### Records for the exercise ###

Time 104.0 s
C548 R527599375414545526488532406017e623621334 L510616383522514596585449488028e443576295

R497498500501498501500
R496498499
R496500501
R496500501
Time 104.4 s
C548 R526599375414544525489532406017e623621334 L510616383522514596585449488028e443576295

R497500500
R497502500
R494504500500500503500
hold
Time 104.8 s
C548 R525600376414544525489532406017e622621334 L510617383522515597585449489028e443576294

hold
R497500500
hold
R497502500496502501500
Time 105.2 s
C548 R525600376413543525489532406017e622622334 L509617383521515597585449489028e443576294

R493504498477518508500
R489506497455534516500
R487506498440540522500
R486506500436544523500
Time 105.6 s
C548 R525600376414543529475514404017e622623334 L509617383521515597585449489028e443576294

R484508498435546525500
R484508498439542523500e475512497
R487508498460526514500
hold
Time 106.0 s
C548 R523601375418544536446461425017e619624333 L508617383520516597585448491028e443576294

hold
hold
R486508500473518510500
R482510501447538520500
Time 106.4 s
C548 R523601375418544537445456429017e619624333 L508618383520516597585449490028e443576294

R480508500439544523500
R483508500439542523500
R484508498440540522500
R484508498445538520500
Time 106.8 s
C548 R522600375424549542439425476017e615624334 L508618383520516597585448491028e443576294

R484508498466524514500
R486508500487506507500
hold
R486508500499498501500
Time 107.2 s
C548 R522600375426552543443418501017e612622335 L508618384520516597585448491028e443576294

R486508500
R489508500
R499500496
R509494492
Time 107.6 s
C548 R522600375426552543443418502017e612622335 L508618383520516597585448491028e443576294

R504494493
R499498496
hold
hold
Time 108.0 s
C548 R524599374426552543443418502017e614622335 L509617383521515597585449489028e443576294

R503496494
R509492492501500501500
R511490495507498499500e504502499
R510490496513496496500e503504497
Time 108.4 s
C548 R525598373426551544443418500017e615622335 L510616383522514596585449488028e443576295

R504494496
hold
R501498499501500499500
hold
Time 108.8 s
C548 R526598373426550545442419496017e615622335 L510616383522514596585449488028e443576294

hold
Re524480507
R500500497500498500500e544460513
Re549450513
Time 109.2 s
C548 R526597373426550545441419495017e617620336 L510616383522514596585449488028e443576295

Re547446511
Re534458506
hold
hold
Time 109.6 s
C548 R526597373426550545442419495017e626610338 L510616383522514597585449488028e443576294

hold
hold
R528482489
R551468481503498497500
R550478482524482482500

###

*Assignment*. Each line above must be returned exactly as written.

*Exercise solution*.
Time 104.0 s
C548 R527599375414545526488532406017e623621334 L510616383522514596585449488028e443576295

R497498500501498501500
R496498499
R496500501
R496500501
Time 104.4 s
C548 R526599375414544525489532406017e623621334 L510616383522514596585449488028e443576295

R497500500
R497502500
R494504500500500503500
hold
Time 104.8 s
C548 R525600376414544525489532406017e622621334 L510617383522515597585449489028e443576294

hold
R497500500
hold
R497502500496502501500
Time 105.2 s
C548 R525600376413543525489532406017e622622334 L509617383521515597585449489028e443576294

R493504498477518508500
R489506497455534516500
R487506498440540522500
R486506500436544523500
Time 105.6 s
C548 R525600376414543529475514404017e622623334 L509617383521515597585449489028e443576294

R484508498435546525500
R484508498439542523500e475512497
R487508498460526514500
hold
Time 106.0 s
C548 R523601375418544536446461425017e619624333 L508617383520516597585448491028e443576294

hold
hold
R486508500473518510500
R482510501447538520500
Time 106.4 s
C548 R523601375418544537445456429017e619624333 L508618383520516597585449490028e443576294

R480508500439544523500
R483508500439542523500
R484508498440540522500
R484508498445538520500
Time 106.8 s
C548 R522600375424549542439425476017e615624334 L508618383520516597585448491028e443576294

R484508498466524514500
R486508500487506507500
hold
R486508500499498501500
Time 107.2 s
C548 R522600375426552543443418501017e612622335 L508618384520516597585448491028e443576294

R486508500
R489508500
R499500496
R509494492
Time 107.6 s
C548 R522600375426552543443418502017e612622335 L508618383520516597585448491028e443576294

R504494493
R499498496
hold
hold
Time 108.0 s
C548 R524599374426552543443418502017e614622335 L509617383521515597585449489028e443576294

R503496494
R509492492501500501500
R511490495507498499500e504502499
R510490496513496496500e503504497
Time 108.4 s
C548 R525598373426551544443418500017e615622335 L510616383522514596585449488028e443576295

R504494496
hold
R501498499501500499500
hold
Time 108.8 s
C548 R526598373426550545442419496017e615622335 L510616383522514596585449488028e443576294

hold
Re524480507
R500500497500498500500e544460513
Re549450513
Time 109.2 s
C548 R526597373426550545441419495017e617620336 L510616383522514596585449488028e443576295

Re547446511
Re534458506
hold
hold
Time 109.6 s
C548 R526597373426550545442419495017e626610338 L510616383522514597585449488028e443576294

hold
hold
R528482489
R551468481503498497500
R550478482524482482500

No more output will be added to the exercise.